Interesting that the crater is only three times the estimated size of the impactor.

How wide a crater would a 5 metre object make on Earth, at usual impact speeds?

True story: a 5 metre meteoroid will not reach the Earth’s surface intact. There will be an airburst and small pieces will fall over a wide area. Even the Chelyabinsk object, some 20 m across, got shredded in the atmosphere.

For an impactor to reach the ground at high speed you’d need it to be at least 75 or so metres across: a rare event. The craters formed by Earth impactors are typically around 10 to 15 times the diameter of the objects that create them.

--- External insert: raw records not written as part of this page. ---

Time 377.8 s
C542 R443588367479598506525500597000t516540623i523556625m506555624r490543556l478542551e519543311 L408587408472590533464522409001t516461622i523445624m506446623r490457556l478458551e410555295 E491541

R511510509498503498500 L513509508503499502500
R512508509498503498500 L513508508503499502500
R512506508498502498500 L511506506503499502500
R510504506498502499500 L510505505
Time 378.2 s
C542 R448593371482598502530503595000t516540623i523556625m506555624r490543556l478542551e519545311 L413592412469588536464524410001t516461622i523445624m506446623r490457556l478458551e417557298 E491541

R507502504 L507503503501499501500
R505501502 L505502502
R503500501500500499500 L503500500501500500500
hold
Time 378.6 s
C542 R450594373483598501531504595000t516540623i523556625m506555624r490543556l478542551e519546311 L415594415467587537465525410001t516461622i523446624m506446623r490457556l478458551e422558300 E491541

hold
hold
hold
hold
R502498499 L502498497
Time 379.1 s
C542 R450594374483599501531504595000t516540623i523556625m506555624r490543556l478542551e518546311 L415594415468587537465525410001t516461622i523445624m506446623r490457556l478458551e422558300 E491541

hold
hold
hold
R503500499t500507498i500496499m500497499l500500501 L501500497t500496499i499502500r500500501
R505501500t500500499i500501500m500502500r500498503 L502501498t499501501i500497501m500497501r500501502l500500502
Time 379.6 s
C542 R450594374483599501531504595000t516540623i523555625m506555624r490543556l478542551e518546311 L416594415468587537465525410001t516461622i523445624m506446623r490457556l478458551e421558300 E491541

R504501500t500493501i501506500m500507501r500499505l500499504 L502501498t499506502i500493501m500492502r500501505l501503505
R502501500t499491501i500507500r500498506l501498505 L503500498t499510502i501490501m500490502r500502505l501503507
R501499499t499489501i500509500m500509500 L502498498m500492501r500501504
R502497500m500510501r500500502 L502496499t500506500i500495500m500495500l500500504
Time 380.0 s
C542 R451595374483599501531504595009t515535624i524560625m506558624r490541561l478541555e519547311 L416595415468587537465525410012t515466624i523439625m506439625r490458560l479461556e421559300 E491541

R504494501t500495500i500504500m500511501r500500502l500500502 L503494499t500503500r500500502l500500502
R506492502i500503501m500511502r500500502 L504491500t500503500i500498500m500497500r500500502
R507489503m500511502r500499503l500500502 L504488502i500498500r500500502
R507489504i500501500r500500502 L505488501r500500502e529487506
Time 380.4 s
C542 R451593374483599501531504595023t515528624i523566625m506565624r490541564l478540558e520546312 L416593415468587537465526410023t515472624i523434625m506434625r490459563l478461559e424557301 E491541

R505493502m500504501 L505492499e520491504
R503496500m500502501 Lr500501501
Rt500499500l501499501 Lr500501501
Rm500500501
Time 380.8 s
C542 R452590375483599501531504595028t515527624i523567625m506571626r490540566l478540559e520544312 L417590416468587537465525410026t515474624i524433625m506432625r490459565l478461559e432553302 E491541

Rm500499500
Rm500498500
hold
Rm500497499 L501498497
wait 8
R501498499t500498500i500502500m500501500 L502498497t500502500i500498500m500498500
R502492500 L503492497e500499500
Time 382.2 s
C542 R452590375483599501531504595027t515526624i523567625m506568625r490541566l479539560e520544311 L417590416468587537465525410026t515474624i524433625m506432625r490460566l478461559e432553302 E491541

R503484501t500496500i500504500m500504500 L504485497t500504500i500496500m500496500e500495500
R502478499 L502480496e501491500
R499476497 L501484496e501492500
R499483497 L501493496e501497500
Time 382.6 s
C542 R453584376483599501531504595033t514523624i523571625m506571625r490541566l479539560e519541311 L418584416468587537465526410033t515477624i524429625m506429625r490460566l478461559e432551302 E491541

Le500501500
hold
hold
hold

As to why this Martian one is only 3 times, I can think of 3 possible reasons. A) Even in the thin Martian atmosphere a small object such as this would be significantly slowed. B) This appears to have landed on a place with a shallow and hard bedrock (ancient basalt). C) Mars’s“gravity well” is shallower than Earth’s due to its lower mass (about 1/10 Earth’s) so, like for like, I’d expect the incoming speed of the object to be 3000 to 5000 metres per second slower than a similar object intercepted by the Earth.

OK ta.

Not quite OK. For Earth.

A comet or rubble pile asteroid 5 metres across would not reach the ground.
An ordinary chondrite or carbonaceous chondrite would shatter in the atmosphere, but shards of it would reach the ground.
A lump of pure iron-nickel on the other hand, I’d have to look that up to find out if it would reach the ground. I’m pretty sure it would hit in one piece.

There’s also the issue of orbit. A comet would hit at about 30 km/s. An asteroid would hit at about half that, 15 km/s. A near-earth asteroid would hit at more like 6 km/s. Given that energy is proportional to the square of the velocity, that difference in speed makes a difference.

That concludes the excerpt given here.